There are many reasons why an individual with a mental illness might decide not to seek treatment. For example, some people might forego treatment for financial reasons. Others might decide that the risk of stigma and discrimination that people with mental illness still encounter is too high a price to bear. In the latter situation, being able to provide assurances that the principle of confidentiality receives strong protection may make the difference in the decision to enter and participate fully in treatment.

Confidentiality is a matter of both ethical and legal concern. As noted earlier, each of the health care professions endorses confidentiality as a core matter. However, it is the law that establishes the basic rules that govern confidentiality in practice. The law can expand confidentiality, as the U.S. Supreme Court did when it ruled that a psychotherapeutic privilege would apply in Federal court. The law also can decide that the principle of confidentiality must yield to other values, as the California Supreme Court did when it decided that mental health professionals had an obligation to protect third parties whom the professional reasonably concluded could be endangered by a client in treatment.

It is clear that confidentiality is not absolute. There are other competing values that require its breach in certain circumstances. However, it also seems clear that there are significant gaps in the current legal framework that protects the confidentiality of mental health information. Consideration of an appropriate level of legal protection for mental health information should acknowledge that mental illness continues to be a category of illness that may subject a person receiving a diagnosis to discrimination and other disadvantages.

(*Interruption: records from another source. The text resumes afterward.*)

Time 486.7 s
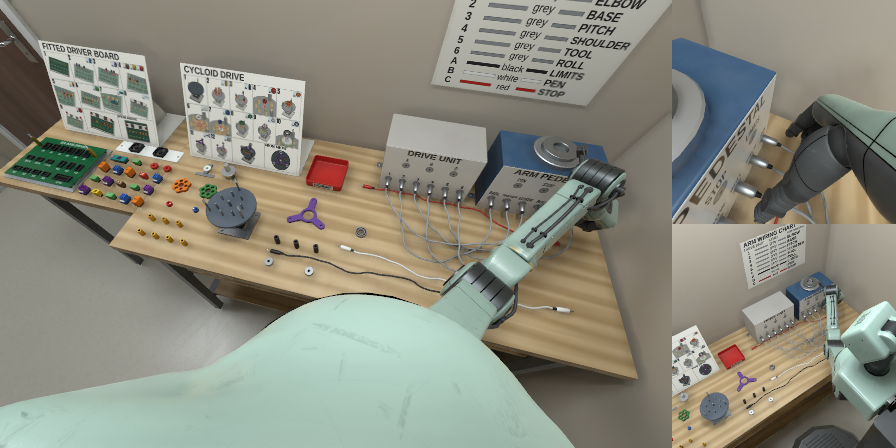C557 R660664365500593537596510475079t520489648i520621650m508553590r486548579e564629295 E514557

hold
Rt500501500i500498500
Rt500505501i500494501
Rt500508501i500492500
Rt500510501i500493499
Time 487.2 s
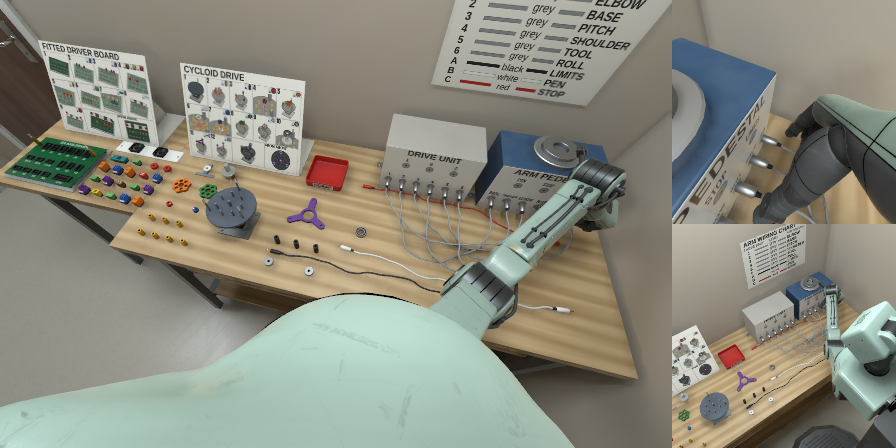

In the absence of strong confidentiality protections, some individuals with mental illness may decide that the benefit of treatment is outweighed by the risk of public disclosure. This would be harmful not only to the individual, but to a public that has a stake in the mental health of its members. The U.S. Supreme Court summarized this public interest succinctly in the decision quoted at the beginning of this section:

The psychotherapist privilege serves the public interest by facilitating the provision of appropriate treatment for individuals suffering the effects of a mental or emotional problem. The mental health of our citizenry, no less than its physical health, is a public good of transcendent importance. (Jaffee v. Redmond, 1996)

It is to be hoped that this public good, as well as the private good represented by successful treatment for mental illness, governs the continuing debate regarding the protection of confidentiality.